One external influence is Georges St-Pierre and his book, The Way of the Fight. Having to rehab from surgery for a fully torn ACL, Pico considers this book sacred for martial artists dealing with adversity.

Aaron Pico seems content to maintain a hermetical MMA lifestyle for a long time. “Maybe when I start winning a few world titles I’ll move out.” Perhaps it won’t be very long.

From International Flights to Winnebago Rides

Pico is a Californio, not Californian. It’s more than just a fun fact that he descends directly from Pio de Jesus Pico, the last Mexican governor of provincial California.

This lineage has inspired a steadfast dedication to seemingly ‘live, labor, and die’ in the city of Whittier, California, with his family. Rather than this limiting his training, he’s taken extreme measures to ensure he has access to the best coaches.

Anthony, Aaron’s father, is the sole driver of this Mercedes.

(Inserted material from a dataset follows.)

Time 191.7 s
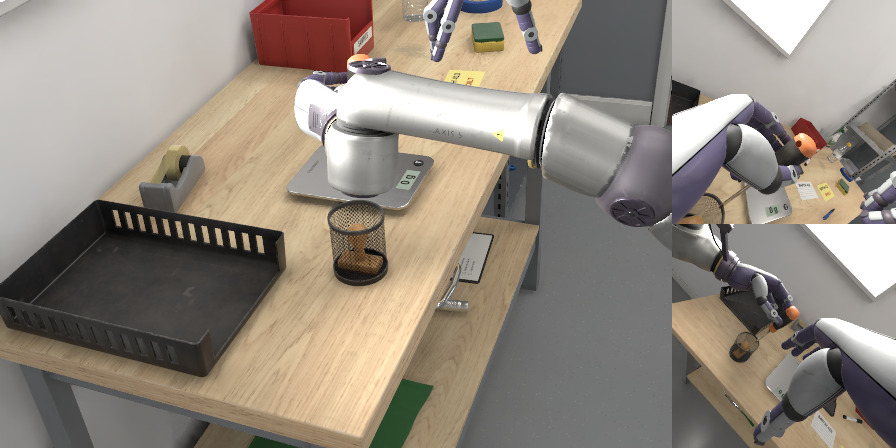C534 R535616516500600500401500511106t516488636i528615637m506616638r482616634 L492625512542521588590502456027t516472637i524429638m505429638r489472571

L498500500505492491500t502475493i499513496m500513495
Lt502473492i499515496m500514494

Upgrading from a Lexus sedan to a boat-sized Mercedes Winnebago, Aaron’s training camp headquarters is on wheels. Anthony, who works full-time in medical sales, drives Aaron all throughout Southern California, San Jose, and Las Vegas, while using the vehicle as an office, cafeteria, and bedroom.

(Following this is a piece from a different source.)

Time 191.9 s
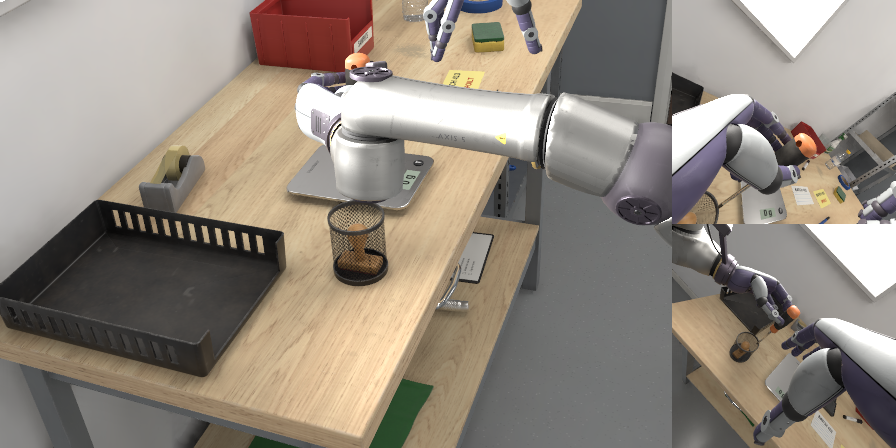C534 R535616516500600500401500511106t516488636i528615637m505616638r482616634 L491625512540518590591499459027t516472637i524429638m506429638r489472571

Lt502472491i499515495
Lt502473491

Putting a Lighter Emphasis on Sparring

It seems that Aaron understands the cautionary tale of fighters leaving their best performances in the gym. Despite having access to high caliber fighters like Khabib Nurmagomedov and the rest of the AKA wrecking machine, he has chosen to stay in Southern California and drill rigorously with a disparate league of experts, including Eddie Bravo and Freddie Roach.

Having competed so much in Pankration, boxing, and wrestling as a child, he enjoys the luxury of avoiding unnecessary brain trauma or leg injuries through hard sparring as an adult. Instead, his highest intensity work takes place in the strength & conditioning department with Sam Calavitta.

“Coach Cal”, a mathematics professor and owner of Treigning [sic] Lab in Yorba Linda, California, takes Pico through what could be dubbed as ‘lactic hell’. “The real work starts only once I’ve taken him to the point of full lactic acid build up.” Backed up by computers constantly running diagnostics on Pico’s performance, Coach Cal is confident that his training methods are what will clean up the sport from doping. “We’re closing in on the guys [performance levels] taking PEDs.”  

‘Coach Cal’ pushing Pico and UFC veteran Jake Ellenberger through a balancing battle exercise

But the MMA Gods Are Consistently Unkind

With article after article hailing Aaron Pico as the most hyped MMA prospect of all time, Bellator and the Pico team surely made a strategic pick out of Zach Freeman.  But the 8-2 veteran has 5 submission wins and will likely make Pico prove himself on the ground.

That said, this examination of Aaron Pico’s fight preparation is all but a pre-victory lap. Tomorrow, Saturday June 24th at Madison Square, this nascent sport’s first purebred cage fighter (not martial artist) will step boldly toward the mantle of Michael Chandler. And soon enough, Conor McGregor.